Hmm... but it is not a big deal to me... :)

> Meanwhile, would a helper be nicer? Like:

Yup, that's nicer indeed.
Peter Xu July 23, 2018, 8:05 a.m. UTC | #3
On Mon, Jul 23, 2018 at 03:39:18PM +0800, Xiao Guangrong wrote:
> 
> 
> On 07/23/2018 12:36 PM, Peter Xu wrote:
> > On Thu, Jul 19, 2018 at 08:15:15PM +0800, guangrong.xiao@gmail.com wrote:
> > > @@ -1597,6 +1608,24 @@ static void migration_update_rates(RAMState *rs, int64_t end_time)
> > >               rs->xbzrle_cache_miss_prev) / iter_count;
> > >           rs->xbzrle_cache_miss_prev = xbzrle_counters.cache_miss;
> > >       }
> > > +
> > > +    if (migrate_use_compression()) {
> > > +        uint64_t comp_pages;
> > > +
> > > +        compression_counters.busy_rate = (double)(compression_counters.busy -
> > > +            rs->compress_thread_busy_prev) / iter_count;
> > 
> > Here I'm not sure it's correct...
> > 
> > "iter_count" stands for ramstate.iterations.  It's increased per
> > ram_find_and_save_block(), so IMHO it might contain multiple guest
> 
> ram_find_and_save_block() returns if a page is successfully posted and
> it only posts 1 page out at one time.

ram_find_and_save_block() calls ram_save_host_page(), and we should be
sending multiple guest pages in ram_save_host_page() if the host page
is a huge page?

> 
> > pages.  However compression_counters.busy should be per guest page.
> > 
> 
> Actually, it's derived from xbzrle_counters.cache_miss_rate:
>         xbzrle_counters.cache_miss_rate = (double)(xbzrle_counters.cache_miss -
>             rs->xbzrle_cache_miss_prev) / iter_count;

Then this is suspecious to me too...

> 
> > > +        rs->compress_thread_busy_prev = compression_counters.busy;
> > > +
> > > +        comp_pages = compression_counters.pages - rs->compress_pages_prev;
> > > +        if (comp_pages) {
> > > +            compression_counters.compression_rate =
> > > +                (double)(compression_counters.reduced_size -
> > > +                rs->compress_reduced_size_prev) /
> > > +                (comp_pages * TARGET_PAGE_SIZE);
> > > +            rs->compress_pages_prev = compression_counters.pages;
> > > +            rs->compress_reduced_size_prev = compression_counters.reduced_size;
> > > +        }
> > > +    }
> > >   }
> > >   static void migration_bitmap_sync(RAMState *rs)
> > > @@ -1872,6 +1901,9 @@ static void flush_compressed_data(RAMState *rs)
> > >           qemu_mutex_lock(&comp_param[idx].mutex);
> > >           if (!comp_param[idx].quit) {
> > >               len = qemu_put_qemu_file(rs->f, comp_param[idx].file);
> > > +            /* 8 means a header with RAM_SAVE_FLAG_CONTINUE. */
> > > +            compression_counters.reduced_size += TARGET_PAGE_SIZE - len + 8;
> > 
> > I would agree with Dave here - why we store the "reduced size" instead
> > of the size of the compressed data (which I think should be len - 8)?
> > 
> 
> len-8 is the size of data after compressed rather than the data improved
> by compression that is not straightforward for the user to see how much
> the improvement is by applying compression.
> 
> Hmm... but it is not a big deal to me... :)

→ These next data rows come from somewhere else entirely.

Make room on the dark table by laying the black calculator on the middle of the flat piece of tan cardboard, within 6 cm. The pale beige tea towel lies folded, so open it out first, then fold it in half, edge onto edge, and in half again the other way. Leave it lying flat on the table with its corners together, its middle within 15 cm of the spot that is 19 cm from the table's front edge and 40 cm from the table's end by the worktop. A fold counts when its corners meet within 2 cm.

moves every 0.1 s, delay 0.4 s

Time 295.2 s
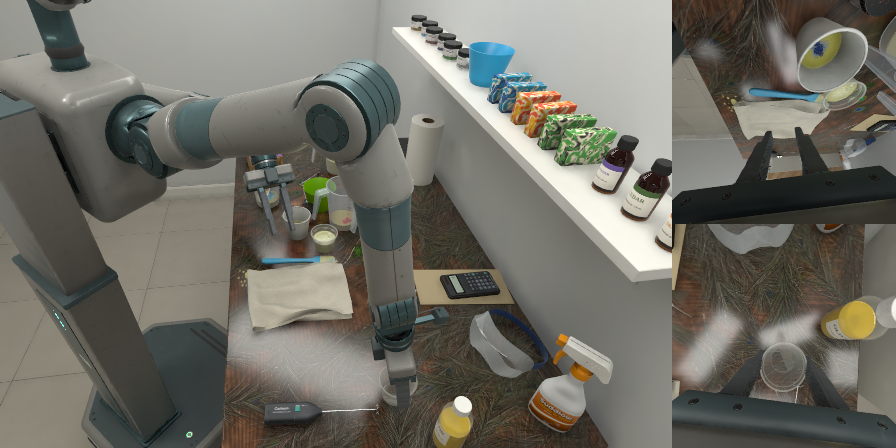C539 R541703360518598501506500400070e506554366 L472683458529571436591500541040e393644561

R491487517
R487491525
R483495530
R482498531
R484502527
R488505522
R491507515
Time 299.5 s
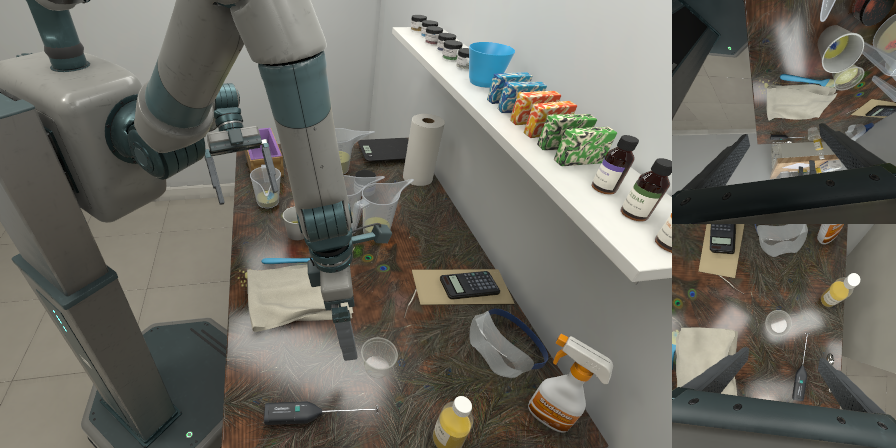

Yeah it might be a personal preference indeed. :)

It's just natural to do that this way for me since AFAIU the
compression ratio is defined as:

                           compressed data size
  compression ratio =    ------------------------
                            original data size

> 
> > Meanwhile, would a helper be nicer? Like:
> 
> Yup, that's nicer indeed.

Regards,
Xiao Guangrong July 23, 2018, 8:40 a.m. UTC | #4
On 07/23/2018 04:05 PM, Peter Xu wrote:
> On Mon, Jul 23, 2018 at 03:39:18PM +0800, Xiao Guangrong wrote:
>>
>>
>> On 07/23/2018 12:36 PM, Peter Xu wrote:
>>> On Thu, Jul 19, 2018 at 08:15:15PM +0800, guangrong.xiao@gmail.com wrote:
>>>> @@ -1597,6 +1608,24 @@ static void migration_update_rates(RAMState *rs, int64_t end_time)
>>>>                rs->xbzrle_cache_miss_prev) / iter_count;
>>>>            rs->xbzrle_cache_miss_prev = xbzrle_counters.cache_miss;
>>>>        }
>>>> +
>>>> +    if (migrate_use_compression()) {
>>>> +        uint64_t comp_pages;
>>>> +
>>>> +        compression_counters.busy_rate = (double)(compression_counters.busy -
>>>> +            rs->compress_thread_busy_prev) / iter_count;
>>>
>>> Here I'm not sure it's correct...
>>>
>>> "iter_count" stands for ramstate.iterations.  It's increased per
>>> ram_find_and_save_block(), so IMHO it might contain multiple guest
>>
>> ram_find_and_save_block() returns if a page is successfully posted and
>> it only posts 1 page out at one time.
> 
> ram_find_and_save_block() calls ram_save_host_page(), and we should be
> sending multiple guest pages in ram_save_host_page() if the host page
> is a huge page?
> 

You're right, thank you for pointing it out.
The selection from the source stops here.